В первую же неделю я наткнулся на улице на бывшего однокурсника, с которым не виделся лет десять. Я сказал ему, как, мол, странно, ни разу за много лет не пересечься в Москве, чтобы встретиться за границей. "Ничего удивительного, здесь все русские рано или поздно встречаются,- ответил он, – как на том свете ".

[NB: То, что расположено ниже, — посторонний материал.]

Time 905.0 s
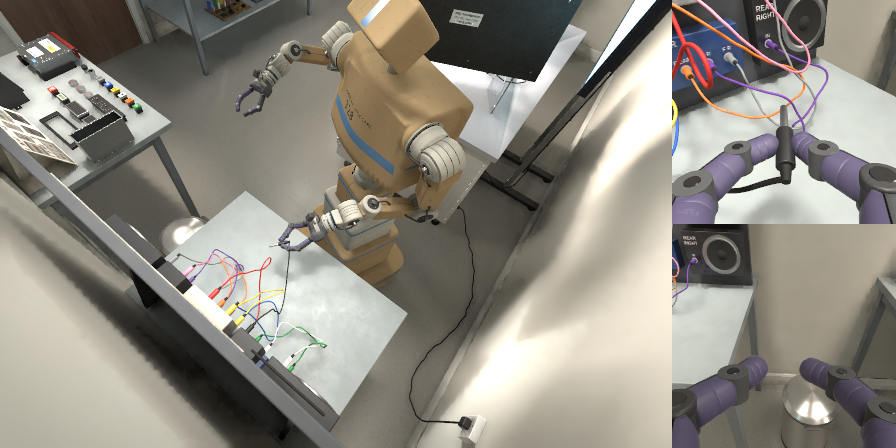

С его помощью мне удалось снять сравнительно недорогую комнату недалеко от центра. С соседом мне, правда, не повезло: он учился в музыкальной школе и то и дело с чисто немецким упорством принимался терзать свою скрипку, мешая мне работать. Но и здесь нашелся выход: я обнаружил неподалеку русское кафе, открытое семейной парой из Петербурга, где днем было всегда пусто, и стал уходить писать туда. Эмигранты начинали собираться только к вечеру, а по-настоящему людно там бывало лишь по выходным и в пятницу, мне рассказывали, что в эти дни выступают даже специально приглашенные музыканты, но с меня хватало соседской музыки, и в выходные я в кафе не появлялся. Отношения с хозяевами заведения сложились так хорошо, что они то и дело пытались угостить меня пивом за свой счет. Когда у меня не хватало силы воли отказаться и вместо обычной кружки я выпивал две или три, на страницах рукописи среди реальных лиц возникал маленький Некрич в армячке и лаптях, или его покойная бабушка, или они вместе. Как-то с пьяных глаз я чуть было не ввел в повествование даже дедушку Некрича, но, протрезвев, не смог разобрать написанного и вынужден был все перечеркнуть.
Иногда, особенно когда дело доходило до эпизодов, связанных с
Ириной, я, вместо того чтобы писать, целыми часами глядел в окно кафе, вспоминая ее. Поверх немецкой улицы с велосипедистами и машинами я видел нашу первую встречу в вагоне метро, когда, уже прижатый к ней, не решался ее узнать, движение, которым она, стиснутая со всех сторон, откидывала волосы с глаз, страх одиночества на ее лице, когда мы растерялись в толпе… В такие дни мне, как правило, не удавалось написать ни строчки, зато напивался я так, что едва находил дорогу домой.